Wake was sent, but no check-in arrived

Possible causes:

  • Agent process never started or crashed during bootstrap
  • Agent ignored startup instructions due to stale templates
  • Heartbeat call failed (network/auth/base URL mismatch)

Actions:

  1. Confirm current templates were synced to gateway.
  2. Re-run provisioning/update to trigger a fresh wake.
  3. Verify agent can reach Mission Control API and send heartbeat with X-Agent-Token.

Agent stays provisioning/updating with no retries

Possible causes:

  • Queue worker not running
  • Queue/Redis mismatch between API process and worker process

Actions:

  1. Verify worker process is running continuously.
  2. Verify rq_redis_url and rq_queue_name are identical for API and worker.
  3. Check worker logs for dequeue/handler errors.

Agent ended offline quickly

This is expected when no check-in is received after 3 wake attempts. The system fails fast by design.

Actions:

  1. Fix check-in path first (startup, network, token, API reachability).
  2. Re-run provisioning/update to start a new attempt cycle.

Operator Recovery Checklist

  1. Ensure queue worker is running.
  2. Sync templates for the gateway.
  3. Trigger agent update/provision from Mission Control.
  4. Watch logs for:
    • lifecycle.queue.enqueued
    • lifecycle.reconcile.retriggered (if needed)
    • heartbeat activity / skip_not_stuck
  5. If still failing, capture:
    • gateway logs around bootstrap
    • worker logs around lifecycle events
    • agent last_provision_error, wake_attempts, last_seen_at

Re-syncing auth tokens when Mission Control and OpenClaw have drifted

Mission Control stores a hash of each agents token and provisions OpenClaw by writing templates (e.g. TOOLS.md) that include AUTH_TOKEN. If the token on the gateway and the backend hash drift (e.g. after a reinstall, token change, or manual edit), heartbeats can fail with 401 and the agent may appear offline.

To re-sync:

  1. Ensure Mission Control is running (API and queue worker).
  2. Run template sync with token rotation so the backend issues new agent tokens and rewrites AUTH_TOKEN into the gateways agent files.

Via API (curl):

curl -X POST "http://localhost:8000/api/v1/gateways/GATEWAY_ID/templates/sync?rotate_tokens=true" \
  -H "Authorization: Bearer YOUR_LOCAL_AUTH_TOKEN"

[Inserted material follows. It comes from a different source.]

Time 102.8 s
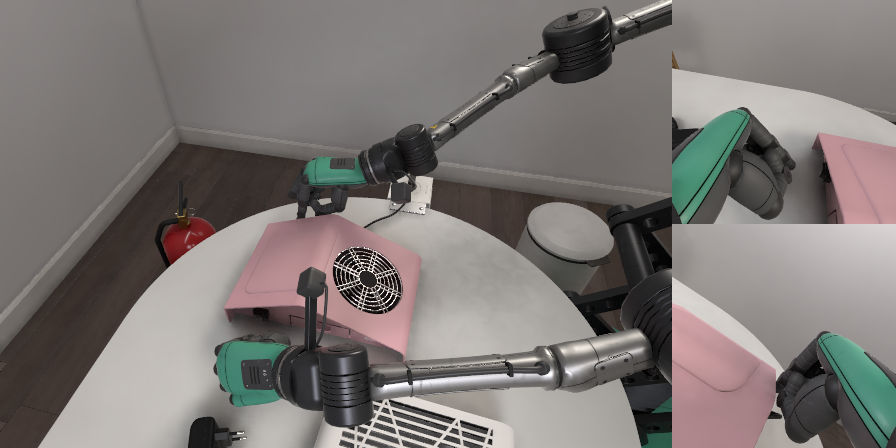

Replace GATEWAY_ID (from the Gateways list or gateway URL in the UI) and YOUR_LOCAL_AUTH_TOKEN with your local auth token.

Via CLI (from repo root):

cd backend && uv run python scripts/sync_gateway_templates.py --gateway-id GATEWAY_ID --rotate-tokens

After a successful sync, OpenClaw agents will have new AUTH_TOKEN values in their workspace files; the next heartbeat or bootstrap will use the new token. If the gateway was offline, trigger a wake/update from Mission Control so agents restart and pick up the new token.